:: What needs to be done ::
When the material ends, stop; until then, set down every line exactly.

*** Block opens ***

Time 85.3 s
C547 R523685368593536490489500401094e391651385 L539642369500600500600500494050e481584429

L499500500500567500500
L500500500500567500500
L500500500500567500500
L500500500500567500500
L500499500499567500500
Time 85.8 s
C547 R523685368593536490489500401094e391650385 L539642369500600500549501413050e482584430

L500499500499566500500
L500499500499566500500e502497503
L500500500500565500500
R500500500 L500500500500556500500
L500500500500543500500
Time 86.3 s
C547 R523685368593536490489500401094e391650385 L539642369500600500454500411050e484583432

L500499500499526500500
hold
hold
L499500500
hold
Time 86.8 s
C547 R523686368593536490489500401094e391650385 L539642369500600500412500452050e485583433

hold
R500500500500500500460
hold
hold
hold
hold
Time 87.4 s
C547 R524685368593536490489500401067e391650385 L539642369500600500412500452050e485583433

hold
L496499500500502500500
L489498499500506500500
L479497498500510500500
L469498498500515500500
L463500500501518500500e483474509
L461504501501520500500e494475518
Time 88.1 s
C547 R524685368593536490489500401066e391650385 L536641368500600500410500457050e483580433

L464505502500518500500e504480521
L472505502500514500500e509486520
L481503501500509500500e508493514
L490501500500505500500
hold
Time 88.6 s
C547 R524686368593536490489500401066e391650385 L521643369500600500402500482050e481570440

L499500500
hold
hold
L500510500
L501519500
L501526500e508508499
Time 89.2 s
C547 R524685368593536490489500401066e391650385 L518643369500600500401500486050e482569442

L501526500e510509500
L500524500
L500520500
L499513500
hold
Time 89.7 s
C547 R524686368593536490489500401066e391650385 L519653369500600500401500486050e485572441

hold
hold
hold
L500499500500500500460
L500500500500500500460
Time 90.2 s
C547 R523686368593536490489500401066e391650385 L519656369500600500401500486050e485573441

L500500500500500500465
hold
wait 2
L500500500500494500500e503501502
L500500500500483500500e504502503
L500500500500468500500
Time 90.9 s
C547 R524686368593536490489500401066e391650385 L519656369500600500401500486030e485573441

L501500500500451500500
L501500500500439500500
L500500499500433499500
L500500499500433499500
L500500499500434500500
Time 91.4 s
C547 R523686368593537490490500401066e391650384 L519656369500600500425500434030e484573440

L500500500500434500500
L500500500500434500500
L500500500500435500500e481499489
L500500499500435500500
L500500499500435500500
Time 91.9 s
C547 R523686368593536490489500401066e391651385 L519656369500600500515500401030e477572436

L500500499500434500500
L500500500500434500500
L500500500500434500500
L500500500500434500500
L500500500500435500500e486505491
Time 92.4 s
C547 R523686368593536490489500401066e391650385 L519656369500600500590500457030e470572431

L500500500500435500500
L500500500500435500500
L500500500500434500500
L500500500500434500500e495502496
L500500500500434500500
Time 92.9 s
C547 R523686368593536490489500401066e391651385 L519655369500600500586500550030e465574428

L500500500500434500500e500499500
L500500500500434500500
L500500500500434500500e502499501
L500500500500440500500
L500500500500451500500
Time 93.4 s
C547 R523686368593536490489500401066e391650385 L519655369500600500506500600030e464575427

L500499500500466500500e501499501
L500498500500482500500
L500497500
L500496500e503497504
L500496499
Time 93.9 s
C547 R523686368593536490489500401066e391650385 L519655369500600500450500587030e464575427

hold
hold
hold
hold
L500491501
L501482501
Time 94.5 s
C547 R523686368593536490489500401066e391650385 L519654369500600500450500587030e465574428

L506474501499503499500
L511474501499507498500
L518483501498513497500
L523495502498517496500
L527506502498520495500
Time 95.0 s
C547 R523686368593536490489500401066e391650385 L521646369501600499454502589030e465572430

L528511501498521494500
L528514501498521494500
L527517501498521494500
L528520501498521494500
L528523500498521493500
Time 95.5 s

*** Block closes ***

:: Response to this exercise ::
Time 85.3 s
C547 R523685368593536490489500401094e391651385 L539642369500600500600500494050e481584429

L499500500500567500500
L500500500500567500500
L500500500500567500500
L500500500500567500500
L500499500499567500500
Time 85.8 s
C547 R523685368593536490489500401094e391650385 L539642369500600500549501413050e482584430

L500499500499566500500
L500499500499566500500e502497503
L500500500500565500500
R500500500 L500500500500556500500
L500500500500543500500
Time 86.3 s
C547 R523685368593536490489500401094e391650385 L539642369500600500454500411050e484583432

L500499500499526500500
hold
hold
L499500500
hold
Time 86.8 s
C547 R523686368593536490489500401094e391650385 L539642369500600500412500452050e485583433

hold
R500500500500500500460
hold
hold
hold
hold
Time 87.4 s
C547 R524685368593536490489500401067e391650385 L539642369500600500412500452050e485583433

hold
L496499500500502500500
L489498499500506500500
L479497498500510500500
L469498498500515500500
L463500500501518500500e483474509
L461504501501520500500e494475518
Time 88.1 s
C547 R524685368593536490489500401066e391650385 L536641368500600500410500457050e483580433

L464505502500518500500e504480521
L472505502500514500500e509486520
L481503501500509500500e508493514
L490501500500505500500
hold
Time 88.6 s
C547 R524686368593536490489500401066e391650385 L521643369500600500402500482050e481570440

L499500500
hold
hold
L500510500
L501519500
L501526500e508508499
Time 89.2 s
C547 R524685368593536490489500401066e391650385 L518643369500600500401500486050e482569442

L501526500e510509500
L500524500
L500520500
L499513500
hold
Time 89.7 s
C547 R524686368593536490489500401066e391650385 L519653369500600500401500486050e485572441

hold
hold
hold
L500499500500500500460
L500500500500500500460
Time 90.2 s
C547 R523686368593536490489500401066e391650385 L519656369500600500401500486050e485573441

L500500500500500500465
hold
wait 2
L500500500500494500500e503501502
L500500500500483500500e504502503
L500500500500468500500
Time 90.9 s
C547 R524686368593536490489500401066e391650385 L519656369500600500401500486030e485573441

L501500500500451500500
L501500500500439500500
L500500499500433499500
L500500499500433499500
L500500499500434500500
Time 91.4 s
C547 R523686368593537490490500401066e391650384 L519656369500600500425500434030e484573440

L500500500500434500500
L500500500500434500500
L500500500500435500500e481499489
L500500499500435500500
L500500499500435500500
Time 91.9 s
C547 R523686368593536490489500401066e391651385 L519656369500600500515500401030e477572436

L500500499500434500500
L500500500500434500500
L500500500500434500500
L500500500500434500500
L500500500500435500500e486505491
Time 92.4 s
C547 R523686368593536490489500401066e391650385 L519656369500600500590500457030e470572431

L500500500500435500500
L500500500500435500500
L500500500500434500500
L500500500500434500500e495502496
L500500500500434500500
Time 92.9 s
C547 R523686368593536490489500401066e391651385 L519655369500600500586500550030e465574428

L500500500500434500500e500499500
L500500500500434500500
L500500500500434500500e502499501
L500500500500440500500
L500500500500451500500
Time 93.4 s
C547 R523686368593536490489500401066e391650385 L519655369500600500506500600030e464575427

L500499500500466500500e501499501
L500498500500482500500
L500497500
L500496500e503497504
L500496499
Time 93.9 s
C547 R523686368593536490489500401066e391650385 L519655369500600500450500587030e464575427

hold
hold
hold
hold
L500491501
L501482501
Time 94.5 s
C547 R523686368593536490489500401066e391650385 L519654369500600500450500587030e465574428

L506474501499503499500
L511474501499507498500
L518483501498513497500
L523495502498517496500
L527506502498520495500
Time 95.0 s
C547 R523686368593536490489500401066e391650385 L521646369501600499454502589030e465572430

L528511501498521494500
L528514501498521494500
L527517501498521494500
L528520501498521494500
L528523500498521493500
Time 95.5 s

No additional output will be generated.